CN today filed its merger agreement with the STB and asked the board to consider its request to put KCS into a voting trust while the merger is under review.

As an investor in both CN and Canadian Pacific, TCI has a vested interest in the outcome of the KCS merger battle.

TCI is the single largest shareholder in Canadian Pacific, whose $29 billion deal to acquire KCS was unraveled by CN’s higher bid. TCI’s stake in CP is worth $3.8 billion.

TCI is CN’s fifth-largest investor, with a 3% stake in the company that’s worth $2.2 billion.

Independent analyst Anthony B. Hatch says institutional investors, such as pension funds and mutual funds, tend to talk privately with corporate boards. But as an activist investor, the TCI Fund may resort to engaging a company publicly in an attempt to sway other major investors to its side, he says. “This is their move to the board,” Hatch says.

“To me the key thing here is the voting trust, which is more of a risk,” Hatch says.

If the STB declines to put KCS in a voting trust, and CN decides to still pursue the merger, it could hurt CN’s share price – and therefore CN investors – for a year or more while a merger is under regulatory review, Hatch says.

TCI has been a major proponent of efforts to fight climate change by both railroads and other companies in which it invests [see “Digest: CN to hold vote on climate plans …,” Trains News Wire, Feb. 12, 2021].

The complete text of the letter is below.

— Updated at 4:30 p.m.

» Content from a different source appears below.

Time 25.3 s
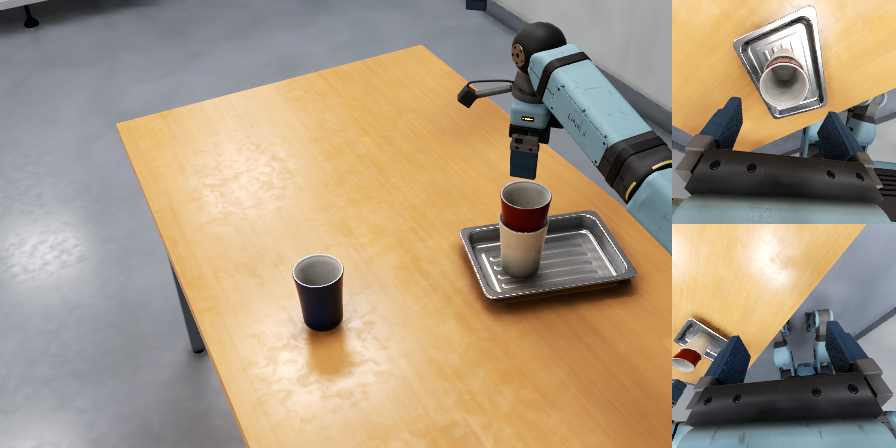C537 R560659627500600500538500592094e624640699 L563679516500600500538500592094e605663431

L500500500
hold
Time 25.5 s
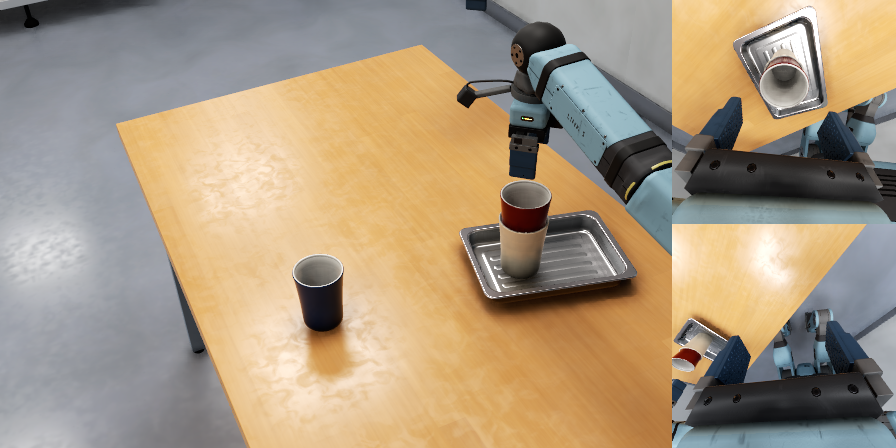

CDT with CN reaction, Anthony Hatch comments, revisions throughout.

4 thoughts on “Major CN investor urges railway to drop KCS bid, citing regulatory risk (updated)

  1. TCI is attempting to create its own “regulatory” issue in order to protect its CN interests. This may indicate that KCS is better-managed than CN and that TCI is concerned because a combined CP-KCS will be able to operate on its own, independent of the influence of TCI and its [diluted] stake in the planned CP-KCS.

  2. I believe TCI has an even more significant position in CP stock. Perhaps their concern is more the risk to the value of their CP holdings if CN is successful.

  3. That’s correct Curt, TCI has almost double the investment in CP. If my memory is correct, they are the largest shareholder in CP. So you may be correct, they are more worried about themselves than anything else.
    TCI, also known as The Children’s Investment fund was involved in the CSX in the 2000’s.

  4. TCI may be looking out for their CP stock but I can’t help but think they may be concerned about their CN stock as well. Don’t forget that the ICC nixed a voting trust for IC-KCS. In the case of SF-SP, it allowed the voting trust, but then forced the merged corporation to sell one of the RRs (SP) when the merger was denied. Maybe if SPSF had been willing to sell duplicate lines the ICC might have reconsidered. SPSF was not willing and CN has shown no such willingness either, except for a short stretch in Louisiana. Nothing concerning the main stem of KCS which parallels the former IC, albeit at a distance.